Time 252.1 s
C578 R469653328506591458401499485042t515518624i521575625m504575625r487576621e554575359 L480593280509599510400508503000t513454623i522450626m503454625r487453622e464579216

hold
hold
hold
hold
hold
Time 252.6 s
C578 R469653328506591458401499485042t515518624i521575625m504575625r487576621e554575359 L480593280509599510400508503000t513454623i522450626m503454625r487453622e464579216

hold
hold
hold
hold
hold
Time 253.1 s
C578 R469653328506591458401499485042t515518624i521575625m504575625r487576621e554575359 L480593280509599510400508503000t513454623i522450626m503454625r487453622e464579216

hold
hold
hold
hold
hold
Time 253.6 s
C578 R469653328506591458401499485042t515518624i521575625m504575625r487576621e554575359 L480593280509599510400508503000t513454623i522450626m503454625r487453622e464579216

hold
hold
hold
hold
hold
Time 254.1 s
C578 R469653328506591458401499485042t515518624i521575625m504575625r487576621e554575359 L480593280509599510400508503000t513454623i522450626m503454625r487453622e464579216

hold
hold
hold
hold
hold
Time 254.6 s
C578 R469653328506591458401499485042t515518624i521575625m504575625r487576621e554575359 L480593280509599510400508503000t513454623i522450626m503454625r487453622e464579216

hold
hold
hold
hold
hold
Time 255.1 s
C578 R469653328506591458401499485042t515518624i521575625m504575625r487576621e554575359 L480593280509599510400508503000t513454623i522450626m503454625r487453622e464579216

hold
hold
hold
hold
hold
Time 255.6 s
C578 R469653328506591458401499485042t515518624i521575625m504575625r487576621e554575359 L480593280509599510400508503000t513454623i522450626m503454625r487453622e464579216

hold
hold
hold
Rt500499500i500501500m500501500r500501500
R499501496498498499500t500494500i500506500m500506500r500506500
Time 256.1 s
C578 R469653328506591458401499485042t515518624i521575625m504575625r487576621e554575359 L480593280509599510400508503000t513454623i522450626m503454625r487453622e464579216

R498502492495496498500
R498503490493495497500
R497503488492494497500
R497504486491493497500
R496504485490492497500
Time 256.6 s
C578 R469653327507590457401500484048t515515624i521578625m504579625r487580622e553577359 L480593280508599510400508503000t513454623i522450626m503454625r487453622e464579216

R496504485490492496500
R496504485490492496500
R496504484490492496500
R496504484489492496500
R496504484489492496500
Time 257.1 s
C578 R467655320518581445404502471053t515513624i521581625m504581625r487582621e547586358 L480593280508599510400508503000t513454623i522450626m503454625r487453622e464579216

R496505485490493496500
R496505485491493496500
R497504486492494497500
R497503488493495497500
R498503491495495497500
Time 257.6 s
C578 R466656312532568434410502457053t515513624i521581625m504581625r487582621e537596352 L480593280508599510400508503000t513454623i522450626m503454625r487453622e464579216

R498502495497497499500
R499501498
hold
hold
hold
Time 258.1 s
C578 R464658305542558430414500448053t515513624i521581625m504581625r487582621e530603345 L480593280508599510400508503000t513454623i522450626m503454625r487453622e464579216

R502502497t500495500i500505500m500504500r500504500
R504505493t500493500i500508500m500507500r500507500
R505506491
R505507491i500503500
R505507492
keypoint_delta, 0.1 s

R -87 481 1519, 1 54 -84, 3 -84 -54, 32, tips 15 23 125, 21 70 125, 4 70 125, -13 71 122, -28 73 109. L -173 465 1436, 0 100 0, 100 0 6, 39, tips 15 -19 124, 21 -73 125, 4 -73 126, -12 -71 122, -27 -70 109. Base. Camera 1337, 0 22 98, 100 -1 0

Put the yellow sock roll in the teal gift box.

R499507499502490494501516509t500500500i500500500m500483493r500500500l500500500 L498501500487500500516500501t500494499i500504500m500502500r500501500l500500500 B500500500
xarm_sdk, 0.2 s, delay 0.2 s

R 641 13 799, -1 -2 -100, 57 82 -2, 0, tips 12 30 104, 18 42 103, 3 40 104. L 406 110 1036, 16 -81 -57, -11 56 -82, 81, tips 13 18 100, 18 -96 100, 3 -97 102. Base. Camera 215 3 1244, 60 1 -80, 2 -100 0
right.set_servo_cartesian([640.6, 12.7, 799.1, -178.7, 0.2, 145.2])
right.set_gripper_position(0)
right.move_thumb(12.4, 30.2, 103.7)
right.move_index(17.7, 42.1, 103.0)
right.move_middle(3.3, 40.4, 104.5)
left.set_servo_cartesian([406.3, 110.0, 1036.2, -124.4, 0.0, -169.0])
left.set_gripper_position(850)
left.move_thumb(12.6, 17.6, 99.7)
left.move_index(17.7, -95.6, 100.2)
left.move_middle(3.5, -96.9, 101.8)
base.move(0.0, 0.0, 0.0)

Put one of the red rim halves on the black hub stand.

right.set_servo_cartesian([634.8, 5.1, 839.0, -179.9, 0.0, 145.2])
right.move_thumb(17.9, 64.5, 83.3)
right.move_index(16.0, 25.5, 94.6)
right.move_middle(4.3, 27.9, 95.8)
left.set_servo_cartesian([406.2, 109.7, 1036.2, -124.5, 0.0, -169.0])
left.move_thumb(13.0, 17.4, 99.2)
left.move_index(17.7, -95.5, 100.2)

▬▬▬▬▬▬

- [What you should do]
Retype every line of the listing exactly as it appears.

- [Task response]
Time 252.1 s
C578 R469653328506591458401499485042t515518624i521575625m504575625r487576621e554575359 L480593280509599510400508503000t513454623i522450626m503454625r487453622e464579216

hold
hold
hold
hold
hold
Time 252.6 s
C578 R469653328506591458401499485042t515518624i521575625m504575625r487576621e554575359 L480593280509599510400508503000t513454623i522450626m503454625r487453622e464579216

hold
hold
hold
hold
hold
Time 253.1 s
C578 R469653328506591458401499485042t515518624i521575625m504575625r487576621e554575359 L480593280509599510400508503000t513454623i522450626m503454625r487453622e464579216

hold
hold
hold
hold
hold
Time 253.6 s
C578 R469653328506591458401499485042t515518624i521575625m504575625r487576621e554575359 L480593280509599510400508503000t513454623i522450626m503454625r487453622e464579216

hold
hold
hold
hold
hold
Time 254.1 s
C578 R469653328506591458401499485042t515518624i521575625m504575625r487576621e554575359 L480593280509599510400508503000t513454623i522450626m503454625r487453622e464579216

hold
hold
hold
hold
hold
Time 254.6 s
C578 R469653328506591458401499485042t515518624i521575625m504575625r487576621e554575359 L480593280509599510400508503000t513454623i522450626m503454625r487453622e464579216

hold
hold
hold
hold
hold
Time 255.1 s
C578 R469653328506591458401499485042t515518624i521575625m504575625r487576621e554575359 L480593280509599510400508503000t513454623i522450626m503454625r487453622e464579216

hold
hold
hold
hold
hold
Time 255.6 s
C578 R469653328506591458401499485042t515518624i521575625m504575625r487576621e554575359 L480593280509599510400508503000t513454623i522450626m503454625r487453622e464579216

hold
hold
hold
Rt500499500i500501500m500501500r500501500
R499501496498498499500t500494500i500506500m500506500r500506500
Time 256.1 s
C578 R469653328506591458401499485042t515518624i521575625m504575625r487576621e554575359 L480593280509599510400508503000t513454623i522450626m503454625r487453622e464579216

R498502492495496498500
R498503490493495497500
R497503488492494497500
R497504486491493497500
R496504485490492497500
Time 256.6 s
C578 R469653327507590457401500484048t515515624i521578625m504579625r487580622e553577359 L480593280508599510400508503000t513454623i522450626m503454625r487453622e464579216

R496504485490492496500
R496504485490492496500
R496504484490492496500
R496504484489492496500
R496504484489492496500
Time 257.1 s
C578 R467655320518581445404502471053t515513624i521581625m504581625r487582621e547586358 L480593280508599510400508503000t513454623i522450626m503454625r487453622e464579216

R496505485490493496500
R496505485491493496500
R497504486492494497500
R497503488493495497500
R498503491495495497500
Time 257.6 s
C578 R466656312532568434410502457053t515513624i521581625m504581625r487582621e537596352 L480593280508599510400508503000t513454623i522450626m503454625r487453622e464579216

R498502495497497499500
R499501498
hold
hold
hold
Time 258.1 s
C578 R464658305542558430414500448053t515513624i521581625m504581625r487582621e530603345 L480593280508599510400508503000t513454623i522450626m503454625r487453622e464579216

R502502497t500495500i500505500m500504500r500504500
R504505493t500493500i500508500m500507500r500507500
R505506491
R505507491i500503500
R505507492
keypoint_delta, 0.1 s

R -87 481 1519, 1 54 -84, 3 -84 -54, 32, tips 15 23 125, 21 70 125, 4 70 125, -13 71 122, -28 73 109. L -173 465 1436, 0 100 0, 100 0 6, 39, tips 15 -19 124, 21 -73 125, 4 -73 126, -12 -71 122, -27 -70 109. Base. Camera 1337, 0 22 98, 100 -1 0

Put the yellow sock roll in the teal gift box.

R499507499502490494501516509t500500500i500500500m500483493r500500500l500500500 L498501500487500500516500501t500494499i500504500m500502500r500501500l500500500 B500500500
xarm_sdk, 0.2 s, delay 0.2 s

R 641 13 799, -1 -2 -100, 57 82 -2, 0, tips 12 30 104, 18 42 103, 3 40 104. L 406 110 1036, 16 -81 -57, -11 56 -82, 81, tips 13 18 100, 18 -96 100, 3 -97 102. Base. Camera 215 3 1244, 60 1 -80, 2 -100 0
right.set_servo_cartesian([640.6, 12.7, 799.1, -178.7, 0.2, 145.2])
right.set_gripper_position(0)
right.move_thumb(12.4, 30.2, 103.7)
right.move_index(17.7, 42.1, 103.0)
right.move_middle(3.3, 40.4, 104.5)
left.set_servo_cartesian([406.3, 110.0, 1036.2, -124.4, 0.0, -169.0])
left.set_gripper_position(850)
left.move_thumb(12.6, 17.6, 99.7)
left.move_index(17.7, -95.6, 100.2)
left.move_middle(3.5, -96.9, 101.8)
base.move(0.0, 0.0, 0.0)

Put one of the red rim halves on the black hub stand.

right.set_servo_cartesian([634.8, 5.1, 839.0, -179.9, 0.0, 145.2])
right.move_thumb(17.9, 64.5, 83.3)
right.move_index(16.0, 25.5, 94.6)
right.move_middle(4.3, 27.9, 95.8)
left.set_servo_cartesian([406.2, 109.7, 1036.2, -124.5, 0.0, -169.0])
left.move_thumb(13.0, 17.4, 99.2)
left.move_index(17.7, -95.5, 100.2)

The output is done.